5. Sin embargo, antes de la palabra última que ostenta el titular del monopolio de la violencia, todavía apelaremos a las condiciones de legitimidad del poder. Éste será legítimo si se adecua a la lógica democrática: el autogobierno colectivo debe asumir que la opción de participar como ciudadano se le debe a todos los afectados por las decisiones políticas. En este sentido, todo ciudadano español debe poder decidir sobre algo que le desempoderaría democráticamente, pues una secesión le arrebataría para siempre su influencia sobre lo que allí suceda en adelante. Además, sería injusto que abandonasen el compromiso solidario de transferencia de rentas quienes, en detrimento de otros, se beneficiaron económicamente de una planificación estatal. Al contrario, la lógica democrática implica que cuanto más global sea el colectivo mejor será el autogobierno. ¿Por qué? Porque en todo tipo de relaciones, el privilegio de una parte implica enseguida su supremacía frente a la otra y, por ende, abre la puerta a una relación de dominación. En un mundo tan interdependiente como el nuestro, únicamente la cesión de la soberanía popular hacia arriba nos permitiría luchar contra los imperativos económicos que asfixian y maniatan a unos gobiernos más que a otros. Hoy la democracia o es cosmopolita o es deficiente: menos fronteras, sí; pero más, no.
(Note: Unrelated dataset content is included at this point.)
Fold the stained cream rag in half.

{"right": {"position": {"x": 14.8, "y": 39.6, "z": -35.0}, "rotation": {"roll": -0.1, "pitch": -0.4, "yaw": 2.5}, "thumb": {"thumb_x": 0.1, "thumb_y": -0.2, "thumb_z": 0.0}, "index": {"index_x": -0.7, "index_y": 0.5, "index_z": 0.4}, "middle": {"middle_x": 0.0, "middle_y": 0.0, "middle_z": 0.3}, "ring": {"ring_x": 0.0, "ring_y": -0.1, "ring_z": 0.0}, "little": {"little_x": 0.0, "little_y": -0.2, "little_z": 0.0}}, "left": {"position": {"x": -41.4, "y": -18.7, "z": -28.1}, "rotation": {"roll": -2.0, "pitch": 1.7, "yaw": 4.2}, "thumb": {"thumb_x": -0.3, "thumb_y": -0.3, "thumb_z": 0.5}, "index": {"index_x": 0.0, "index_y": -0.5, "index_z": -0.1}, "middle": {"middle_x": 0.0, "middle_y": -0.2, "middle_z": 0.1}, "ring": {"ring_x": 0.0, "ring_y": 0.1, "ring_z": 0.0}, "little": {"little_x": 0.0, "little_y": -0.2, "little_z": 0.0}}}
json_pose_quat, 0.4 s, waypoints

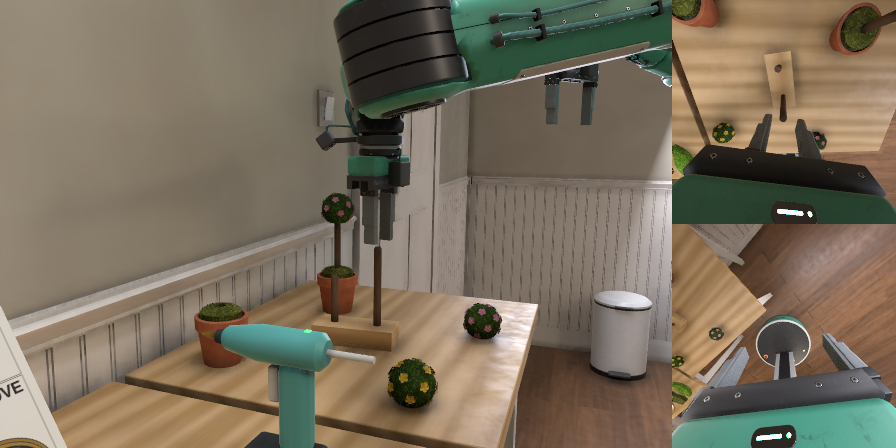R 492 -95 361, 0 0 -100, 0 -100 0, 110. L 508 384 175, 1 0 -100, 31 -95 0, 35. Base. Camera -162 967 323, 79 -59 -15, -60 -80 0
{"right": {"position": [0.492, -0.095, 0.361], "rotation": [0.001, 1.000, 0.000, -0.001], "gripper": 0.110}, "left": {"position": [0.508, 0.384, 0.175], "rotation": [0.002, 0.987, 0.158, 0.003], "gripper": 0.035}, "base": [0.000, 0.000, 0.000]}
¿Qué hacer con un referendo de premisas antidemocráticas y que, a menos que otorguemos soberanía a quien no la tiene, sólo sería consultivo? Si se hace política, tal vez podamos un día contar que sus promotores se pegaron un tiro en el pie. Tanto si no hay consulta como si la hay (y al final fueran mayoría, como parece, los que no quieren Estado o lo quieren ambiguamente «dependiente»), no se desembocaría necesariamente en confederación, bilateralidad o asimetría. Por tanto, con un enroque inteligente, este escenario ambiguo parece brindarnos, desde ya, legitimación suficiente para emprender juntos una reforma constitucional. Quizá baste sacrificar dos peones para que el bloque constitucionalista ponga en jaque mate a la crisis institucional. Primero: a muchos parecería colmarles la república (menos funcional que la deteriorada Monarquía, pero de origen más democrático). Nada esencial. Segundo: la definitiva federalización (simétrica, obviamente) del disfuncional «Estado de las autonomías» en una «Federación de estados» reavivaría el Senado y explicitaría por fin las competencias de los nuevos entes soberanos: estados y federación.

Haciendo de la necesidad virtud, el embate nacionalista forzaría la conversión de una dinámica centrífuga en otra centrípeta, donde ya no se trate de sangrar al Estado sino de legislar de consuno, por el interés general. Repartir competencias entre estados y Federación no se hará en función de los agravios sino de la eficacia que presumamos en cada caso (conforme al principio de subsidiariedad), echando mano de la experiencia, del derecho comparado, etc. ¿No es el momento?

Mikel Arteta, Licenciado en Derecho y Ciencias políticas. Doctorando en Filosofía política por la Universidad de Valencia.